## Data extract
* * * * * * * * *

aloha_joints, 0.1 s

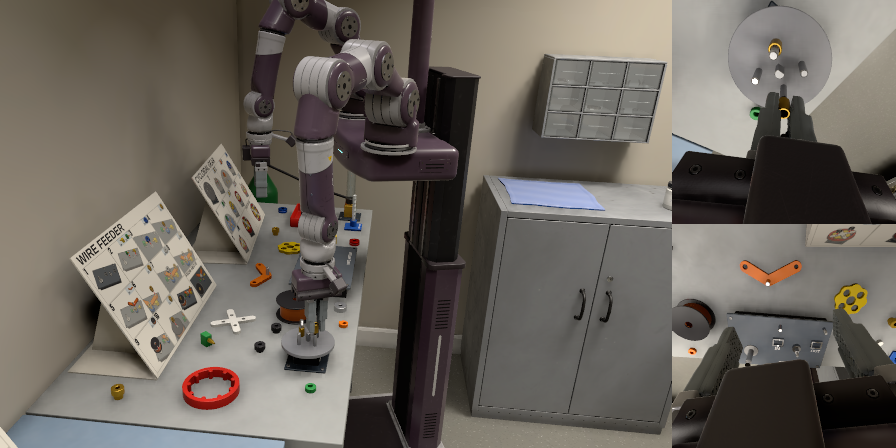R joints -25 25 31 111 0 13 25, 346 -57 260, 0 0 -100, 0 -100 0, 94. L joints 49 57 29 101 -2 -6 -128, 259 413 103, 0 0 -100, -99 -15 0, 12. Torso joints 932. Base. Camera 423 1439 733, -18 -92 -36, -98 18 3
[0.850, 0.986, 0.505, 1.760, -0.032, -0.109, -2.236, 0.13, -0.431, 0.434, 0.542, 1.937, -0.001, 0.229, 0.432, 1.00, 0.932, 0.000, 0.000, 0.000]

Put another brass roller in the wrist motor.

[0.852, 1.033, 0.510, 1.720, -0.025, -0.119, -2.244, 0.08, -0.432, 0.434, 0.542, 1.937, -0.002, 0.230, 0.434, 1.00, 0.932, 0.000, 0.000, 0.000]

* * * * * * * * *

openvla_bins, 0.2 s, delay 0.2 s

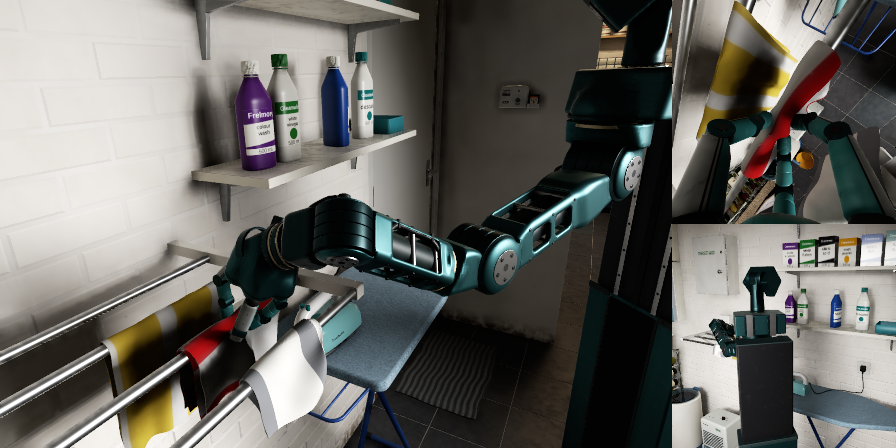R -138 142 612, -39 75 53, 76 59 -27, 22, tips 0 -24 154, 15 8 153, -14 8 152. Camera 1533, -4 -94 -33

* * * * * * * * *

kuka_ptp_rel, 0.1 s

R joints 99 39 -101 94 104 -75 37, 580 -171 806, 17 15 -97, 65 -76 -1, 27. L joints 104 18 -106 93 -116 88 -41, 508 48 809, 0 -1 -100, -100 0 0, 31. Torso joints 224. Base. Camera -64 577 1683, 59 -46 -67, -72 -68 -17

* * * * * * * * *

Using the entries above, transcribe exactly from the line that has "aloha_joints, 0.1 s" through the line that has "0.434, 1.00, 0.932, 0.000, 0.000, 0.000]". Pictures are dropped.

aloha_joints, 0.1 s

R joints -25 25 31 111 0 13 25, 346 -57 260, 0 0 -100, 0 -100 0, 94. L joints 49 57 29 101 -2 -6 -128, 259 413 103, 0 0 -100, -99 -15 0, 12. Torso joints 932. Base. Camera 423 1439 733, -18 -92 -36, -98 18 3
[0.850, 0.986, 0.505, 1.760, -0.032, -0.109, -2.236, 0.13, -0.431, 0.434, 0.542, 1.937, -0.001, 0.229, 0.432, 1.00, 0.932, 0.000, 0.000, 0.000]

Put another brass roller in the wrist motor.

[0.852, 1.033, 0.510, 1.720, -0.025, -0.119, -2.244, 0.08, -0.432, 0.434, 0.542, 1.937, -0.002, 0.230, 0.434, 1.00, 0.932, 0.000, 0.000, 0.000]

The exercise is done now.